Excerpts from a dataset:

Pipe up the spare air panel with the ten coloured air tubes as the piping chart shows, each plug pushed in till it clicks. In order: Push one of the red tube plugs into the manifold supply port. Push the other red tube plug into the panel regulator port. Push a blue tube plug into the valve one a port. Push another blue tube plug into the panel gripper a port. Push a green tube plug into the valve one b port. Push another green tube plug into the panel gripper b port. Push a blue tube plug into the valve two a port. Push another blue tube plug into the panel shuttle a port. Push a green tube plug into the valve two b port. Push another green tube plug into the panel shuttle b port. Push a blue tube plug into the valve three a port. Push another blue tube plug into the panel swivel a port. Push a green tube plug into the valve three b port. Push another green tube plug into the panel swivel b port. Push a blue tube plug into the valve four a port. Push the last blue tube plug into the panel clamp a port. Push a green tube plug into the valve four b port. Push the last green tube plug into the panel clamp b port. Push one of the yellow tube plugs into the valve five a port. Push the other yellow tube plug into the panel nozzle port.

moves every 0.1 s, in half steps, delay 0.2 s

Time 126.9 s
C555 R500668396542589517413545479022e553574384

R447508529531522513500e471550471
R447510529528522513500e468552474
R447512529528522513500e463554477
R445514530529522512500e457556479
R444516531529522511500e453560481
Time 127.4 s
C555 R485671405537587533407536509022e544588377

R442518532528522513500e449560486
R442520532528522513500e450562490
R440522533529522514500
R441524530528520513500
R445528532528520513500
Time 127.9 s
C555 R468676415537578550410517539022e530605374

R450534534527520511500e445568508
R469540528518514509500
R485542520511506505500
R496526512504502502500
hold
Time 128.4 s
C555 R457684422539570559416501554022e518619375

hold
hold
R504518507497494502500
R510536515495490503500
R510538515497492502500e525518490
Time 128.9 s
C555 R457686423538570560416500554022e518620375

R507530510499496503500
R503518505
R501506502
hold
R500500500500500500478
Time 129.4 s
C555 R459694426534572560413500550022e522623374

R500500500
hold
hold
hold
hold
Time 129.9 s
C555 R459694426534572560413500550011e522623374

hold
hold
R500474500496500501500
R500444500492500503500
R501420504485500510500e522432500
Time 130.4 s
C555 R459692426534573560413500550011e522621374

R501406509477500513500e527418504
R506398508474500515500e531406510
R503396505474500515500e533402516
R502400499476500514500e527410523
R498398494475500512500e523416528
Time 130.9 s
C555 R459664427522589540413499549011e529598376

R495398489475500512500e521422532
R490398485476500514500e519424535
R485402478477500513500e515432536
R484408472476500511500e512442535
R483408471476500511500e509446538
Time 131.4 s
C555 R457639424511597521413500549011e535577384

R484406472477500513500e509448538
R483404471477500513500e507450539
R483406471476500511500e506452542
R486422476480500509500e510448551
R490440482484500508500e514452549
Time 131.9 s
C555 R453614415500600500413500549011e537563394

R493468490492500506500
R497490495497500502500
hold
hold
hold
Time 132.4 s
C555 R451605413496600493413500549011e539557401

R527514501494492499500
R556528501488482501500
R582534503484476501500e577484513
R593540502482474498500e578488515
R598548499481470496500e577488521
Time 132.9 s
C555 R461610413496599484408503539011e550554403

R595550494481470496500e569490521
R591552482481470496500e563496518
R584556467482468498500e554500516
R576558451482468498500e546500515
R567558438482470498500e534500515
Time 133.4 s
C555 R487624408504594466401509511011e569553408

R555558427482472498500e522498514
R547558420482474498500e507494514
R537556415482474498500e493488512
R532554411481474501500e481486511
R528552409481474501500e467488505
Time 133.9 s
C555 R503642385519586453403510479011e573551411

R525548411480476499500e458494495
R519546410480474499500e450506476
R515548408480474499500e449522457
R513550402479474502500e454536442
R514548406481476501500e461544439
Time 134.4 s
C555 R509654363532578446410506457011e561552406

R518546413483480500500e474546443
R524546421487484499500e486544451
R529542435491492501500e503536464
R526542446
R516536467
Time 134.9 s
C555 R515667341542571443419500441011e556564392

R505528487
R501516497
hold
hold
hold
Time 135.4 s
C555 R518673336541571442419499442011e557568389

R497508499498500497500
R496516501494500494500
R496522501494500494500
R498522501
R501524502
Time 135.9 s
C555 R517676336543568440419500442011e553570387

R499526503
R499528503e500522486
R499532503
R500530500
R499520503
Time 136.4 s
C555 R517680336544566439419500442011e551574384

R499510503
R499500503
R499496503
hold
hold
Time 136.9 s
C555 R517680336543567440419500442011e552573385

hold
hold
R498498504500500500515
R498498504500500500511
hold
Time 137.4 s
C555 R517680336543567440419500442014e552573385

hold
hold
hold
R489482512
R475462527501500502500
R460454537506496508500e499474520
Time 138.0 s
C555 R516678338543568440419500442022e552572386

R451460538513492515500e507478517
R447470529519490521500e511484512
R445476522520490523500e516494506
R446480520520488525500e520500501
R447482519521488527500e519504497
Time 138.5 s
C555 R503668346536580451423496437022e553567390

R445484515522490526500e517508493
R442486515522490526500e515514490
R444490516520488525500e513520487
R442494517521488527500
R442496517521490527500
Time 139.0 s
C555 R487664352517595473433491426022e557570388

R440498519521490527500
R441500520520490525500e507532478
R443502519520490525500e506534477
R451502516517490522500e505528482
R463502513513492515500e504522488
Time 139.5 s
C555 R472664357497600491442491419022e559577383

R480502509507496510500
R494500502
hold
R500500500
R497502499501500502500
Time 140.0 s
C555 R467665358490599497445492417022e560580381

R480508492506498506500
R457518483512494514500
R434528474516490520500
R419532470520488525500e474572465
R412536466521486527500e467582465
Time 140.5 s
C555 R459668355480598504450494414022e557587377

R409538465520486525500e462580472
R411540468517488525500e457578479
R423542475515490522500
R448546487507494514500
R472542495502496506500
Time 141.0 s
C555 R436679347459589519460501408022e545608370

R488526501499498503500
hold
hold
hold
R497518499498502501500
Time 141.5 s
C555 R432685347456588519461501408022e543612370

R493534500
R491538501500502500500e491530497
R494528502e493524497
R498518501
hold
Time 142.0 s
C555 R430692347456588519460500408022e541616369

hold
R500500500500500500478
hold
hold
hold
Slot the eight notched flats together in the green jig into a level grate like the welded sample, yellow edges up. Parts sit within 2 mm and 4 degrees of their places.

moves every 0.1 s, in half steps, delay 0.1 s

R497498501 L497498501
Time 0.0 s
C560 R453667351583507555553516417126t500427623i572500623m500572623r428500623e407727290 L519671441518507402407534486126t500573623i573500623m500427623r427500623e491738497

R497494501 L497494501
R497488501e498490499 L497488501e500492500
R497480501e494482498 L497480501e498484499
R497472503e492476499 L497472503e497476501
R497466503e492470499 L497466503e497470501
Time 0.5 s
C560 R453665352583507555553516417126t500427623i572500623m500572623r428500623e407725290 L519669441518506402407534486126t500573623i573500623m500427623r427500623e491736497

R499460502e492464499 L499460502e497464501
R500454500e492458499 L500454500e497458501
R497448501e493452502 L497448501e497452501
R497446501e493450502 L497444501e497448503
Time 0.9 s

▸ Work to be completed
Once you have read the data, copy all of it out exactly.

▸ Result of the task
Pipe up the spare air panel with the ten coloured air tubes as the piping chart shows, each plug pushed in till it clicks. In order: Push one of the red tube plugs into the manifold supply port. Push the other red tube plug into the panel regulator port. Push a blue tube plug into the valve one a port. Push another blue tube plug into the panel gripper a port. Push a green tube plug into the valve one b port. Push another green tube plug into the panel gripper b port. Push a blue tube plug into the valve two a port. Push another blue tube plug into the panel shuttle a port. Push a green tube plug into the valve two b port. Push another green tube plug into the panel shuttle b port. Push a blue tube plug into the valve three a port. Push another blue tube plug into the panel swivel a port. Push a green tube plug into the valve three b port. Push another green tube plug into the panel swivel b port. Push a blue tube plug into the valve four a port. Push the last blue tube plug into the panel clamp a port. Push a green tube plug into the valve four b port. Push the last green tube plug into the panel clamp b port. Push one of the yellow tube plugs into the valve five a port. Push the other yellow tube plug into the panel nozzle port.

moves every 0.1 s, in half steps, delay 0.2 s

Time 126.9 s
C555 R500668396542589517413545479022e553574384

R447508529531522513500e471550471
R447510529528522513500e468552474
R447512529528522513500e463554477
R445514530529522512500e457556479
R444516531529522511500e453560481
Time 127.4 s
C555 R485671405537587533407536509022e544588377

R442518532528522513500e449560486
R442520532528522513500e450562490
R440522533529522514500
R441524530528520513500
R445528532528520513500
Time 127.9 s
C555 R468676415537578550410517539022e530605374

R450534534527520511500e445568508
R469540528518514509500
R485542520511506505500
R496526512504502502500
hold
Time 128.4 s
C555 R457684422539570559416501554022e518619375

hold
hold
R504518507497494502500
R510536515495490503500
R510538515497492502500e525518490
Time 128.9 s
C555 R457686423538570560416500554022e518620375

R507530510499496503500
R503518505
R501506502
hold
R500500500500500500478
Time 129.4 s
C555 R459694426534572560413500550022e522623374

R500500500
hold
hold
hold
hold
Time 129.9 s
C555 R459694426534572560413500550011e522623374

hold
hold
R500474500496500501500
R500444500492500503500
R501420504485500510500e522432500
Time 130.4 s
C555 R459692426534573560413500550011e522621374

R501406509477500513500e527418504
R506398508474500515500e531406510
R503396505474500515500e533402516
R502400499476500514500e527410523
R498398494475500512500e523416528
Time 130.9 s
C555 R459664427522589540413499549011e529598376

R495398489475500512500e521422532
R490398485476500514500e519424535
R485402478477500513500e515432536
R484408472476500511500e512442535
R483408471476500511500e509446538
Time 131.4 s
C555 R457639424511597521413500549011e535577384

R484406472477500513500e509448538
R483404471477500513500e507450539
R483406471476500511500e506452542
R486422476480500509500e510448551
R490440482484500508500e514452549
Time 131.9 s
C555 R453614415500600500413500549011e537563394

R493468490492500506500
R497490495497500502500
hold
hold
hold
Time 132.4 s
C555 R451605413496600493413500549011e539557401

R527514501494492499500
R556528501488482501500
R582534503484476501500e577484513
R593540502482474498500e578488515
R598548499481470496500e577488521
Time 132.9 s
C555 R461610413496599484408503539011e550554403

R595550494481470496500e569490521
R591552482481470496500e563496518
R584556467482468498500e554500516
R576558451482468498500e546500515
R567558438482470498500e534500515
Time 133.4 s
C555 R487624408504594466401509511011e569553408

R555558427482472498500e522498514
R547558420482474498500e507494514
R537556415482474498500e493488512
R532554411481474501500e481486511
R528552409481474501500e467488505
Time 133.9 s
C555 R503642385519586453403510479011e573551411

R525548411480476499500e458494495
R519546410480474499500e450506476
R515548408480474499500e449522457
R513550402479474502500e454536442
R514548406481476501500e461544439
Time 134.4 s
C555 R509654363532578446410506457011e561552406

R518546413483480500500e474546443
R524546421487484499500e486544451
R529542435491492501500e503536464
R526542446
R516536467
Time 134.9 s
C555 R515667341542571443419500441011e556564392

R505528487
R501516497
hold
hold
hold
Time 135.4 s
C555 R518673336541571442419499442011e557568389

R497508499498500497500
R496516501494500494500
R496522501494500494500
R498522501
R501524502
Time 135.9 s
C555 R517676336543568440419500442011e553570387

R499526503
R499528503e500522486
R499532503
R500530500
R499520503
Time 136.4 s
C555 R517680336544566439419500442011e551574384

R499510503
R499500503
R499496503
hold
hold
Time 136.9 s
C555 R517680336543567440419500442011e552573385

hold
hold
R498498504500500500515
R498498504500500500511
hold
Time 137.4 s
C555 R517680336543567440419500442014e552573385

hold
hold
hold
R489482512
R475462527501500502500
R460454537506496508500e499474520
Time 138.0 s
C555 R516678338543568440419500442022e552572386

R451460538513492515500e507478517
R447470529519490521500e511484512
R445476522520490523500e516494506
R446480520520488525500e520500501
R447482519521488527500e519504497
Time 138.5 s
C555 R503668346536580451423496437022e553567390

R445484515522490526500e517508493
R442486515522490526500e515514490
R444490516520488525500e513520487
R442494517521488527500
R442496517521490527500
Time 139.0 s
C555 R487664352517595473433491426022e557570388

R440498519521490527500
R441500520520490525500e507532478
R443502519520490525500e506534477
R451502516517490522500e505528482
R463502513513492515500e504522488
Time 139.5 s
C555 R472664357497600491442491419022e559577383

R480502509507496510500
R494500502
hold
R500500500
R497502499501500502500
Time 140.0 s
C555 R467665358490599497445492417022e560580381

R480508492506498506500
R457518483512494514500
R434528474516490520500
R419532470520488525500e474572465
R412536466521486527500e467582465
Time 140.5 s
C555 R459668355480598504450494414022e557587377

R409538465520486525500e462580472
R411540468517488525500e457578479
R423542475515490522500
R448546487507494514500
R472542495502496506500
Time 141.0 s
C555 R436679347459589519460501408022e545608370

R488526501499498503500
hold
hold
hold
R497518499498502501500
Time 141.5 s
C555 R432685347456588519461501408022e543612370

R493534500
R491538501500502500500e491530497
R494528502e493524497
R498518501
hold
Time 142.0 s
C555 R430692347456588519460500408022e541616369

hold
R500500500500500500478
hold
hold
hold
Slot the eight notched flats together in the green jig into a level grate like the welded sample, yellow edges up. Parts sit within 2 mm and 4 degrees of their places.

moves every 0.1 s, in half steps, delay 0.1 s

R497498501 L497498501
Time 0.0 s
C560 R453667351583507555553516417126t500427623i572500623m500572623r428500623e407727290 L519671441518507402407534486126t500573623i573500623m500427623r427500623e491738497

R497494501 L497494501
R497488501e498490499 L497488501e500492500
R497480501e494482498 L497480501e498484499
R497472503e492476499 L497472503e497476501
R497466503e492470499 L497466503e497470501
Time 0.5 s
C560 R453665352583507555553516417126t500427623i572500623m500572623r428500623e407725290 L519669441518506402407534486126t500573623i573500623m500427623r427500623e491736497

R499460502e492464499 L499460502e497464501
R500454500e492458499 L500454500e497458501
R497448501e493452502 L497448501e497452501
R497446501e493450502 L497444501e497448503
Time 0.9 s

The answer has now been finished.